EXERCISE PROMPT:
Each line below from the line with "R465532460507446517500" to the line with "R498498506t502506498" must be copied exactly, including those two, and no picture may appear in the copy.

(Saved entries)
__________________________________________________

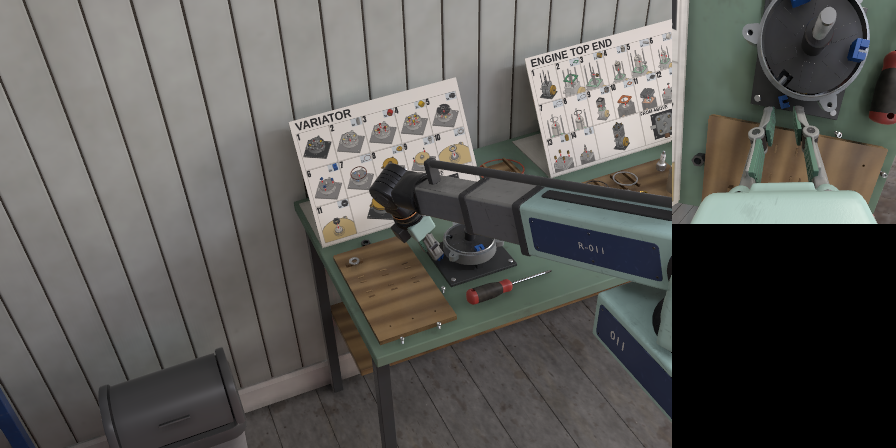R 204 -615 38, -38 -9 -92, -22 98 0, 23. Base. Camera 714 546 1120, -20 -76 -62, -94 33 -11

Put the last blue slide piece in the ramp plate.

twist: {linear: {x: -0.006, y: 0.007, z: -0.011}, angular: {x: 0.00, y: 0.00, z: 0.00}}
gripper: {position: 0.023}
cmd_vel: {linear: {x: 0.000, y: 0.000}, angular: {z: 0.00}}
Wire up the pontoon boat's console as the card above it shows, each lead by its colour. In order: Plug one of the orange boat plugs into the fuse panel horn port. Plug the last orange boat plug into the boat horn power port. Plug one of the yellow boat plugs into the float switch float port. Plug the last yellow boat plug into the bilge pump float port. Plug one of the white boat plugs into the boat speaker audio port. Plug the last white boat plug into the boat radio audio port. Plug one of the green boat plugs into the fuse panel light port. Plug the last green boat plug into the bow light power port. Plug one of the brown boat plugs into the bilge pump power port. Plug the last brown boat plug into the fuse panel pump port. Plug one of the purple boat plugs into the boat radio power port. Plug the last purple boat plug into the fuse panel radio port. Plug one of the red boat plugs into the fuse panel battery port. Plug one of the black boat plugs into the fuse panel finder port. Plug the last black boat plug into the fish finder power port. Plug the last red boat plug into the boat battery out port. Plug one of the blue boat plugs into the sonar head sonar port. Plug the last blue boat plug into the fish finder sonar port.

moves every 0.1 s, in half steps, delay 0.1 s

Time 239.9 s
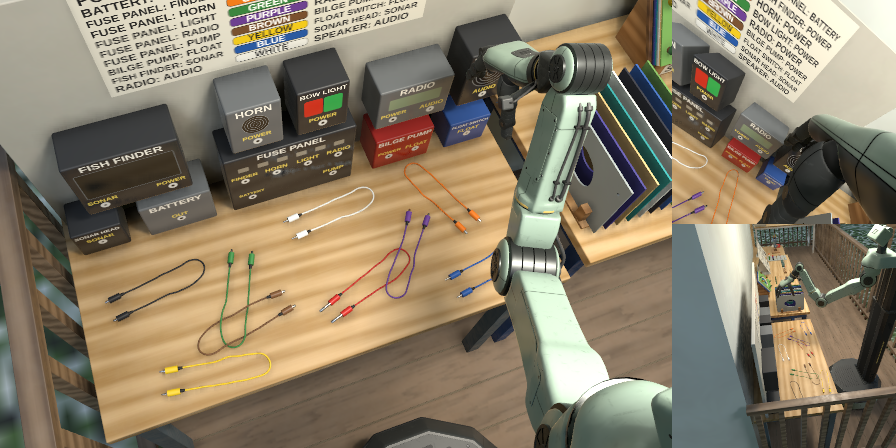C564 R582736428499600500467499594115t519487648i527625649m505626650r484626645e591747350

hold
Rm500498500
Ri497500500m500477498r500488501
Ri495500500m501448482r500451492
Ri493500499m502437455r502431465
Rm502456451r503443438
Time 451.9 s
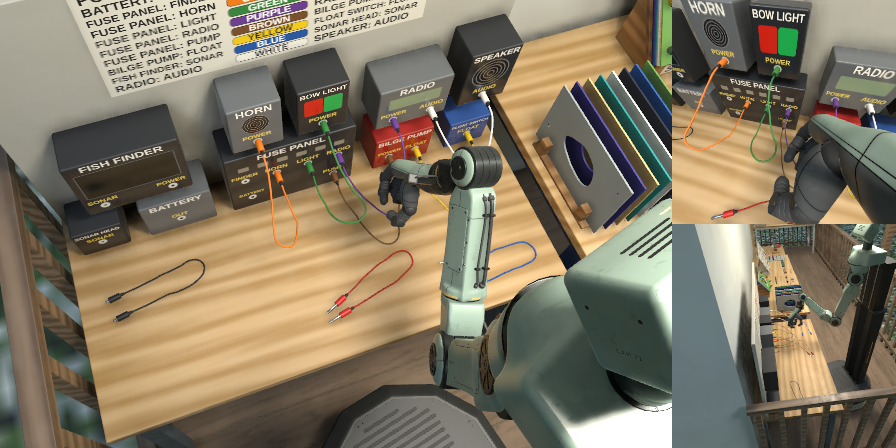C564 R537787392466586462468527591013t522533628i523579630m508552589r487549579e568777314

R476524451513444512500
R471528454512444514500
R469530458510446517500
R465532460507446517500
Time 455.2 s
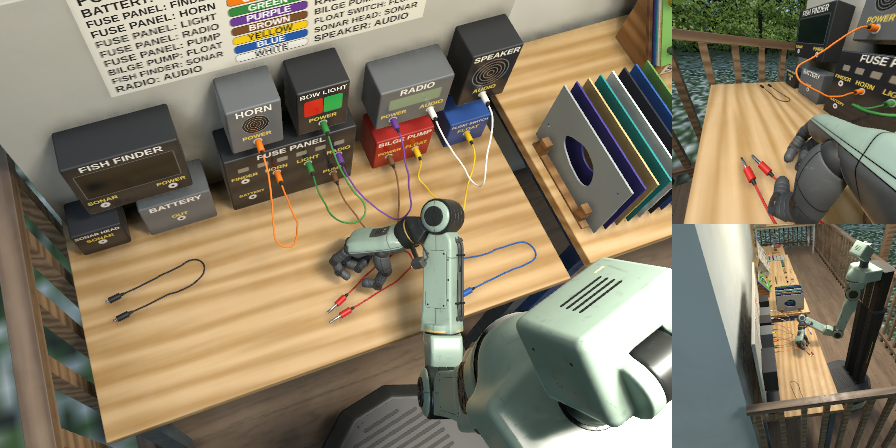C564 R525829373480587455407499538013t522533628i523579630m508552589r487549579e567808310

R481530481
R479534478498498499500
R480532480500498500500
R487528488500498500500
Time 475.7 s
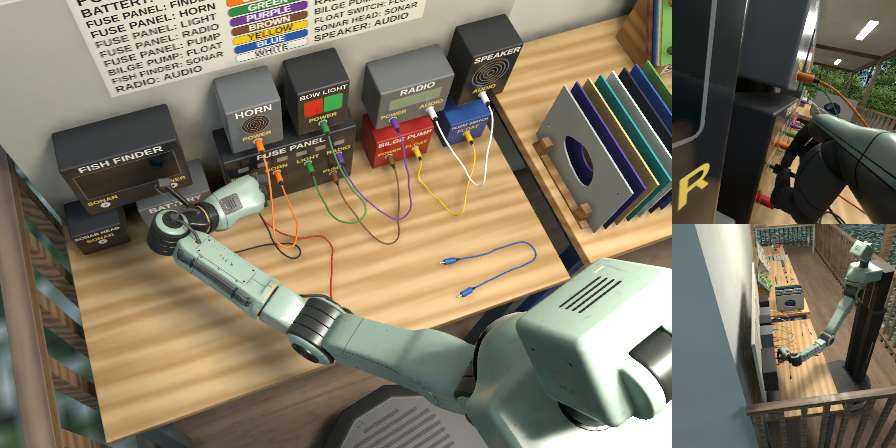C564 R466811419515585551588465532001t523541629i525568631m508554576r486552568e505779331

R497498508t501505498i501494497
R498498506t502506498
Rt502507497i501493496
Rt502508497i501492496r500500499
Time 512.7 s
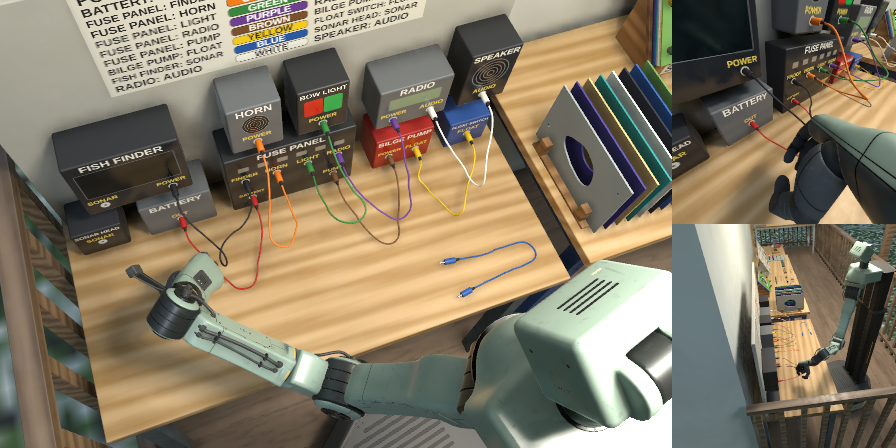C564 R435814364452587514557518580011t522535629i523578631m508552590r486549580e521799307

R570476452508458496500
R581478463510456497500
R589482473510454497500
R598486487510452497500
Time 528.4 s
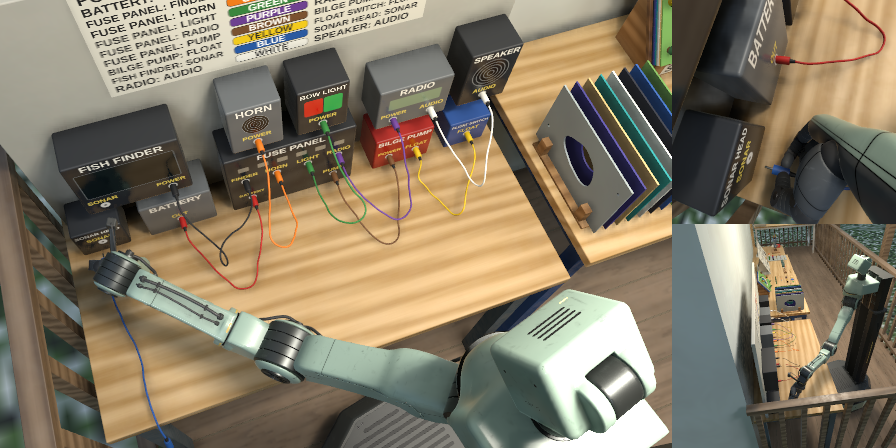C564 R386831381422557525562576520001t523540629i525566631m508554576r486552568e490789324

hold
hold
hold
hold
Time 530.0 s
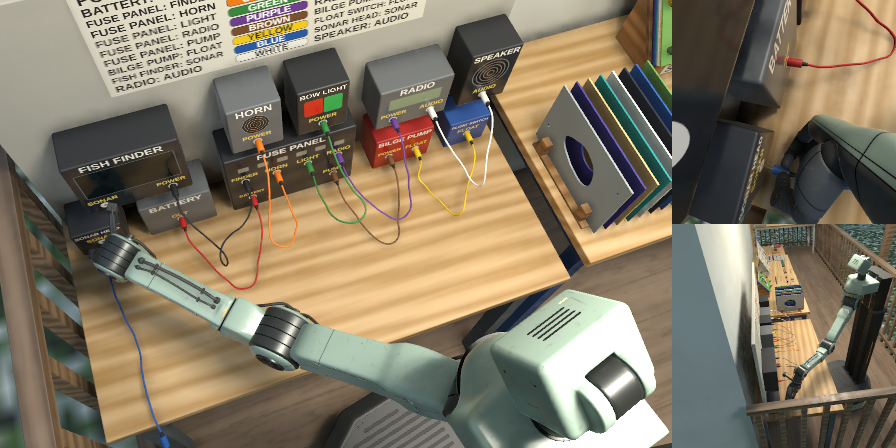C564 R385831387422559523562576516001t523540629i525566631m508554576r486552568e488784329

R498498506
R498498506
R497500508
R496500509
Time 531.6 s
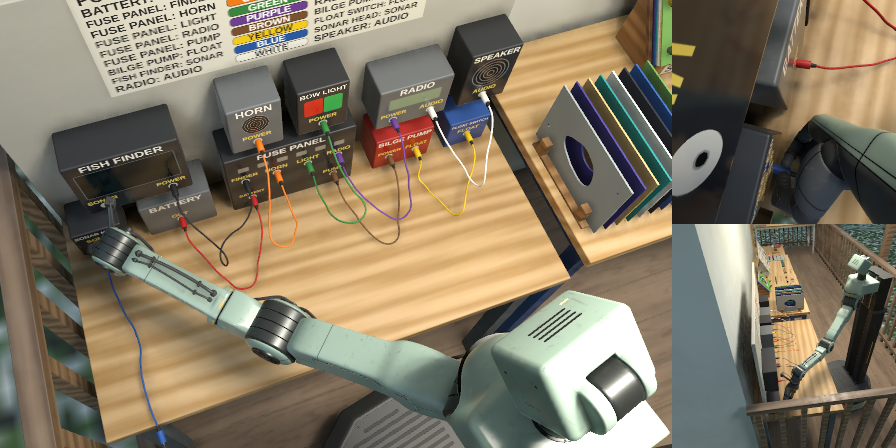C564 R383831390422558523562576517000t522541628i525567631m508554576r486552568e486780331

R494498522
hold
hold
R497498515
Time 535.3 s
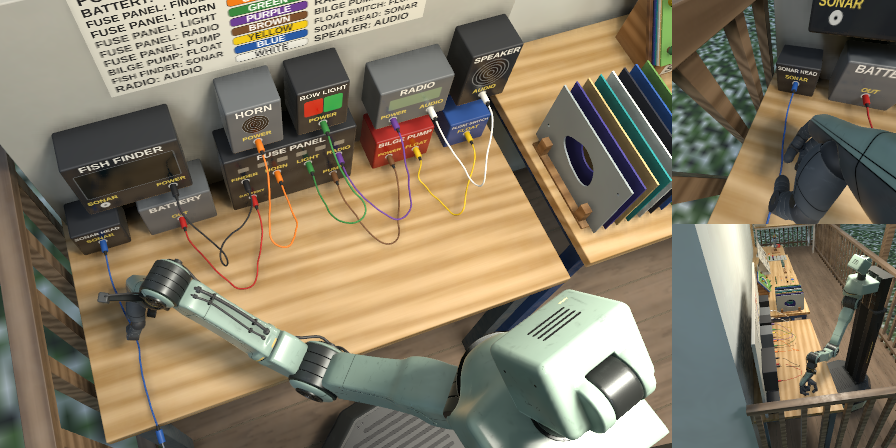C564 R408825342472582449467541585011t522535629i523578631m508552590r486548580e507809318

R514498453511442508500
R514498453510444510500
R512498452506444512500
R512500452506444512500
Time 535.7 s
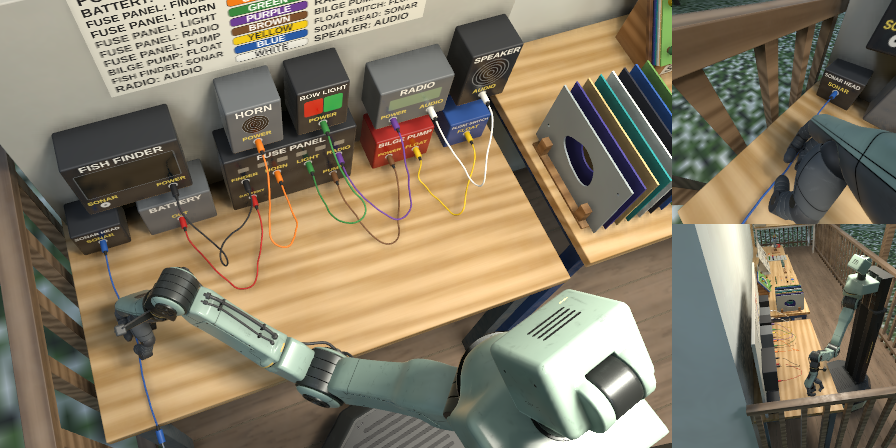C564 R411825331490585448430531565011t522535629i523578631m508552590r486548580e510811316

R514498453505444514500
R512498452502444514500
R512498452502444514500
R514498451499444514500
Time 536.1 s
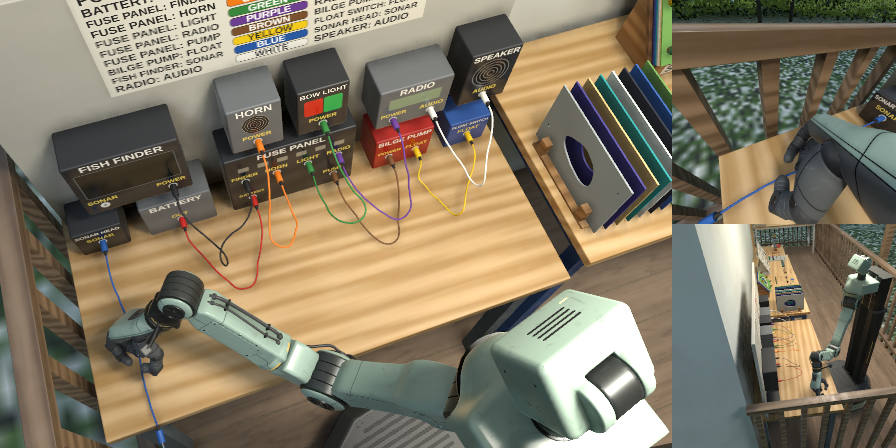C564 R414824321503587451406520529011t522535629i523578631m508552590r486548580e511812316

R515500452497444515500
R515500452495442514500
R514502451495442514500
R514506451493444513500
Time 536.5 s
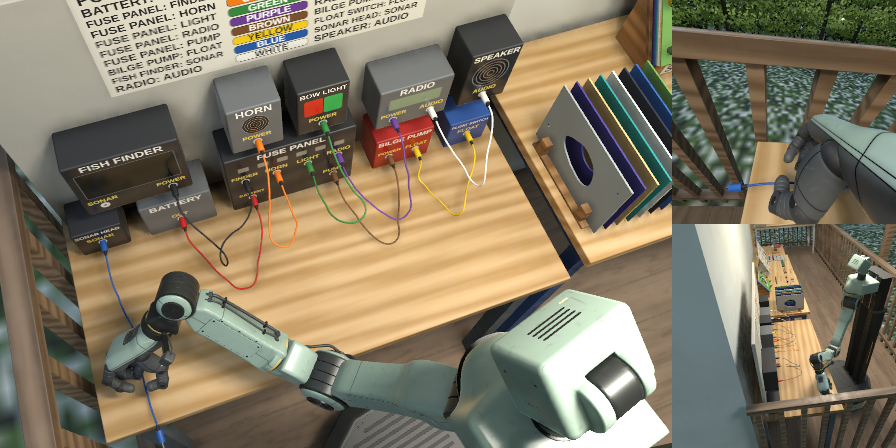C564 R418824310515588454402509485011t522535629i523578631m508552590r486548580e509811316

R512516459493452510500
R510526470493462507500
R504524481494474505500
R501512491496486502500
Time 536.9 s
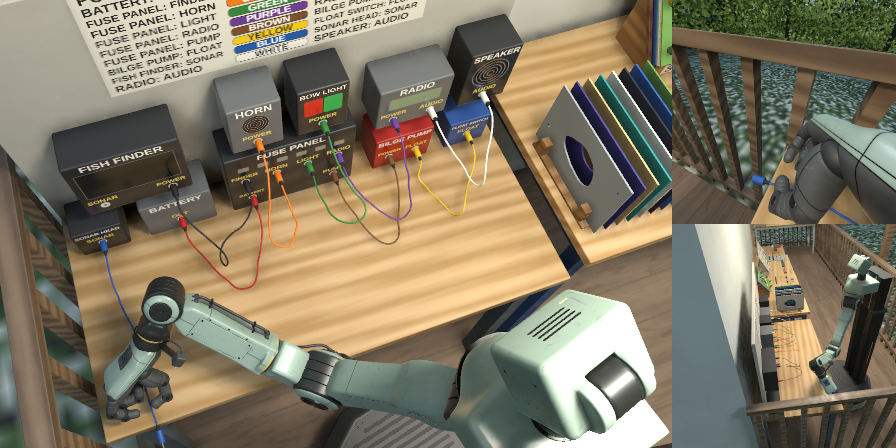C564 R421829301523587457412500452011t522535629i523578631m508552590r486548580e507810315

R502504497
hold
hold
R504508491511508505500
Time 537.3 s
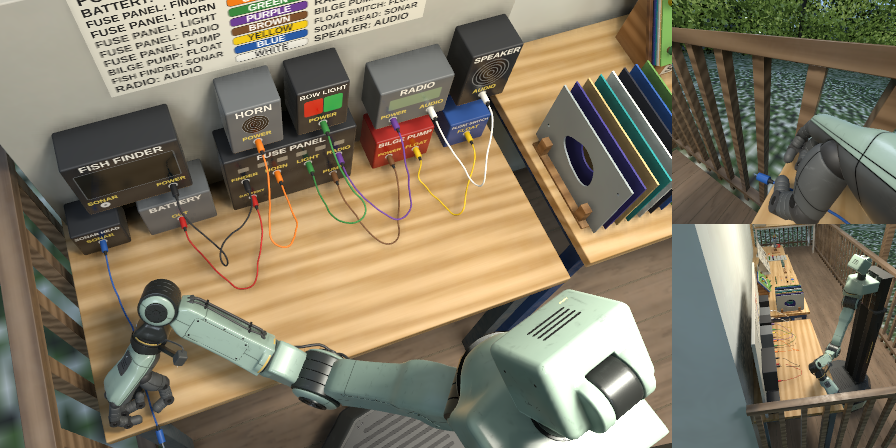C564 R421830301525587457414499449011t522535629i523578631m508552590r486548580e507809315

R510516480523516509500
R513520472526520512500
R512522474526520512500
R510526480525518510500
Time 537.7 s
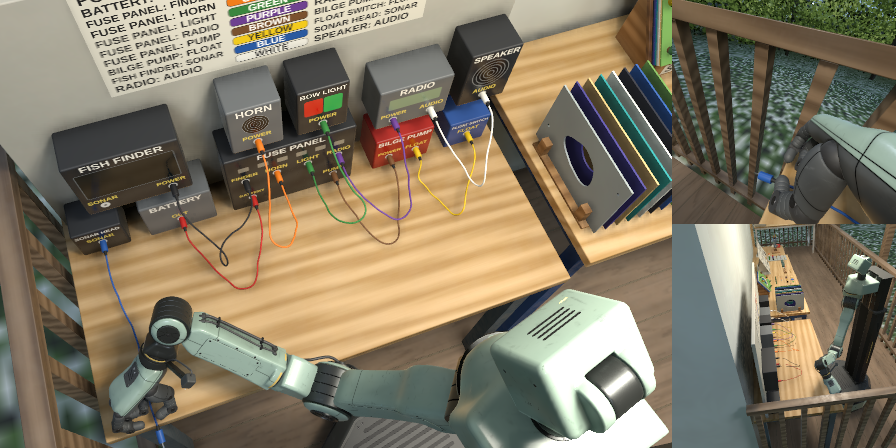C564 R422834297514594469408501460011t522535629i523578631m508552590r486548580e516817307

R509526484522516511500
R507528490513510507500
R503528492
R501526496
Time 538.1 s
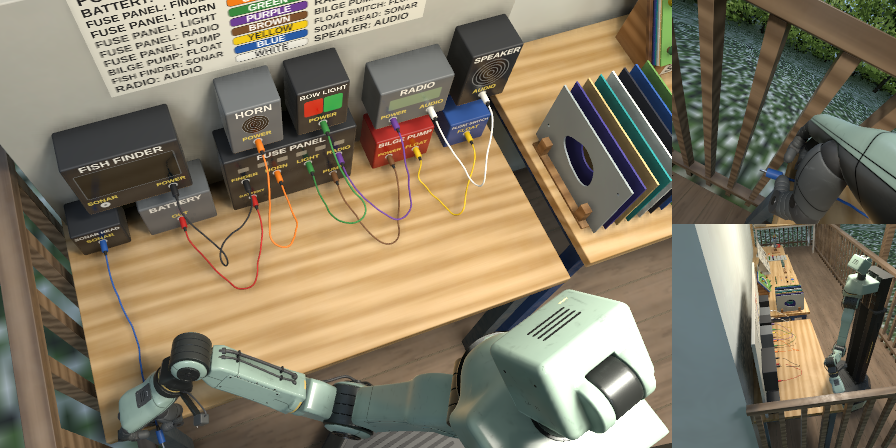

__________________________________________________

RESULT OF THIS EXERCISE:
R465532460507446517500
Time 455.2 s
C564 R525829373480587455407499538013t522533628i523579630m508552589r487549579e567808310

R481530481
R479534478498498499500
R480532480500498500500
R487528488500498500500
Time 475.7 s
C564 R466811419515585551588465532001t523541629i525568631m508554576r486552568e505779331

R497498508t501505498i501494497
R498498506t502506498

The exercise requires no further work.